Dont panic. It’s not my birthday and you missed it. My Birthday is on June 29. You missed it then. 🙂

Wesley sent me a birthday card before my birthday from Charlotte, North Carolina and we weren’t hopeful it would arrive in time for my birthday in Adelaide, South Australia.

As you can sort of see, the card was posted on the 21st of June

Today, the 28th of September I received it. That’s almost 3 months late. One of the things that can happen (note to my  international fan base) is that if you write SA instead of South Australia then the letter/ post etc is likely to go to South Africa. It’s wierd like that.

HOWEVER not in this case. In this case, and according to the absolutely unclear photo below, the card arrived in Newton (my nearest post office) on the 24th June.

I know the pic is not clear but, trust me, it says the 24th June. So it arrived in South Australia 5 days before my birthday and today, 28th September I get it. So my question, and it’s not an unreasonable question, is what has it been doing in the last 3 months? Did it slip behind a desk?
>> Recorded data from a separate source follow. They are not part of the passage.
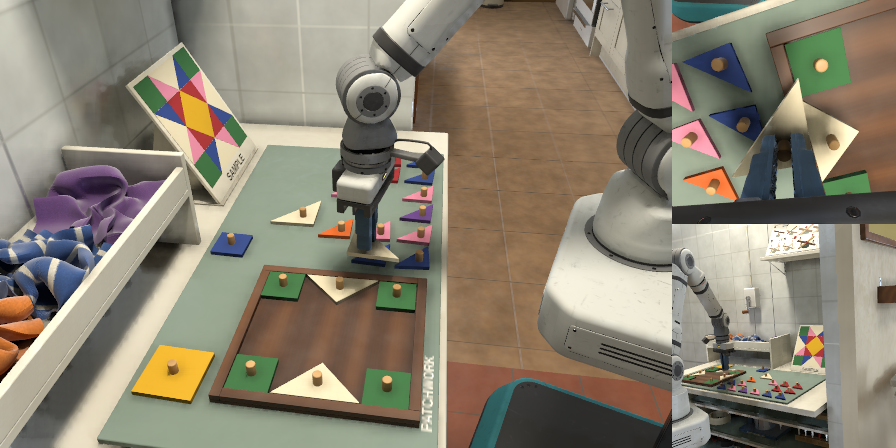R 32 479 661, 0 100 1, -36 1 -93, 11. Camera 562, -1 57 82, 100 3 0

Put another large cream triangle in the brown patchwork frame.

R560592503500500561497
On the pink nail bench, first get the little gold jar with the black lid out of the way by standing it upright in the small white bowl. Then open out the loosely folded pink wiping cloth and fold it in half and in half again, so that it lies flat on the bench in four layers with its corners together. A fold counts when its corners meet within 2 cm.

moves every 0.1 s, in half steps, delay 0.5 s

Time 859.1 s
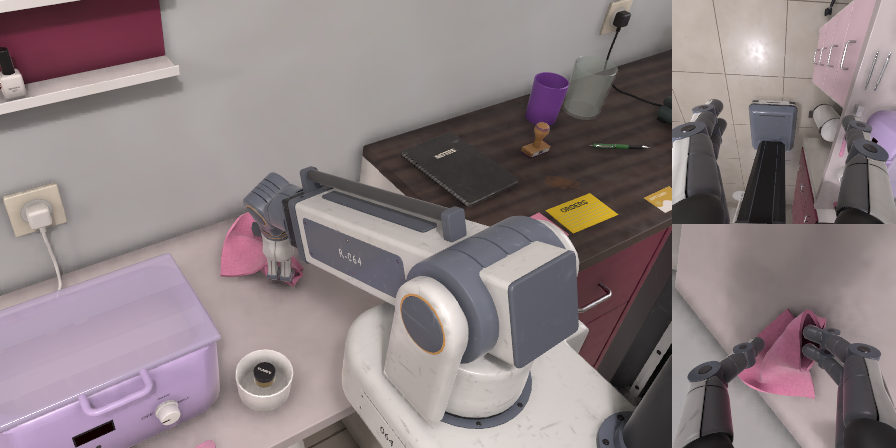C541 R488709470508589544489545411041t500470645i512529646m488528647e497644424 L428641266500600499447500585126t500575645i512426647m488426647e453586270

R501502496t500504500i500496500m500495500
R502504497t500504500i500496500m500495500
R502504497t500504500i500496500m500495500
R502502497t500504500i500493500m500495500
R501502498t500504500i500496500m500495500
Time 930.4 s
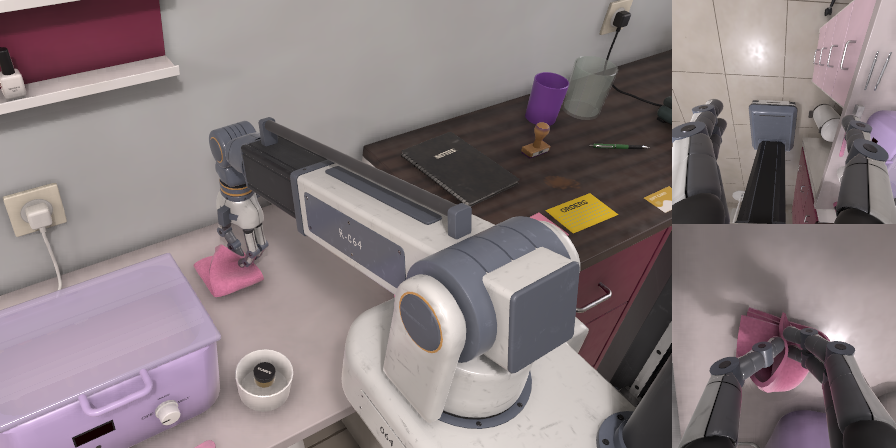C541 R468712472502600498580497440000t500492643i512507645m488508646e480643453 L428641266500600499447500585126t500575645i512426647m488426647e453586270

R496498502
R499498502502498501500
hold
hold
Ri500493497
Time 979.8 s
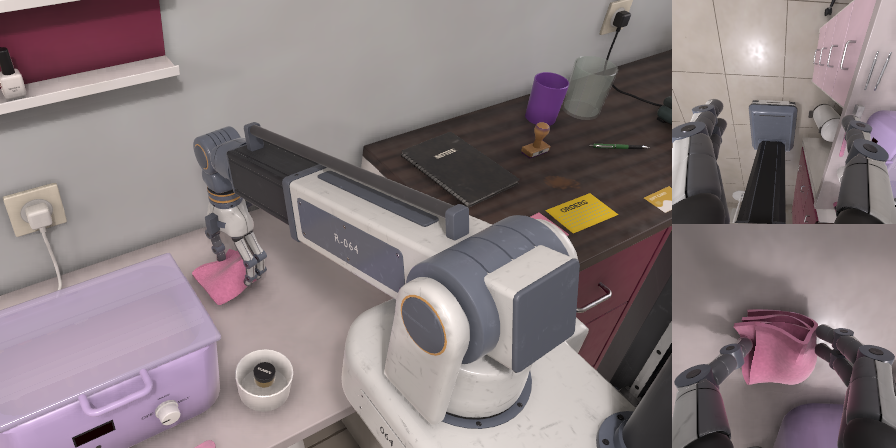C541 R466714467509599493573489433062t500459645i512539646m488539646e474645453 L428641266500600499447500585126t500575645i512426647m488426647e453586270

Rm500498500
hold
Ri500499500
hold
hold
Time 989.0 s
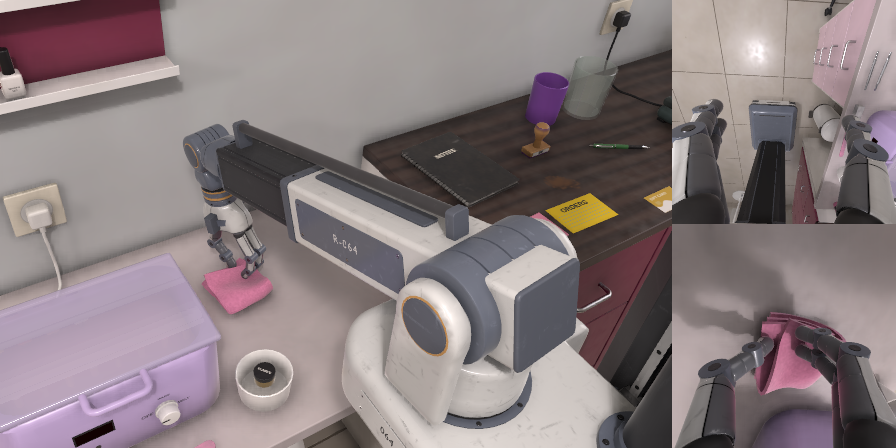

Did it get sent elsewhere? (no evidence of that on the envelope) Was it, and I suspect this is the truth, held by an evil employee of Australia Post whom, for some unknown reason because I am a saint, has a grudge against me??? This one makes the most sense.

Anyway my birthday card. Three months late and still gratefully received, thank you Wesley and Trey.  My birthday stretched for three months this year. That’s a record, even for me.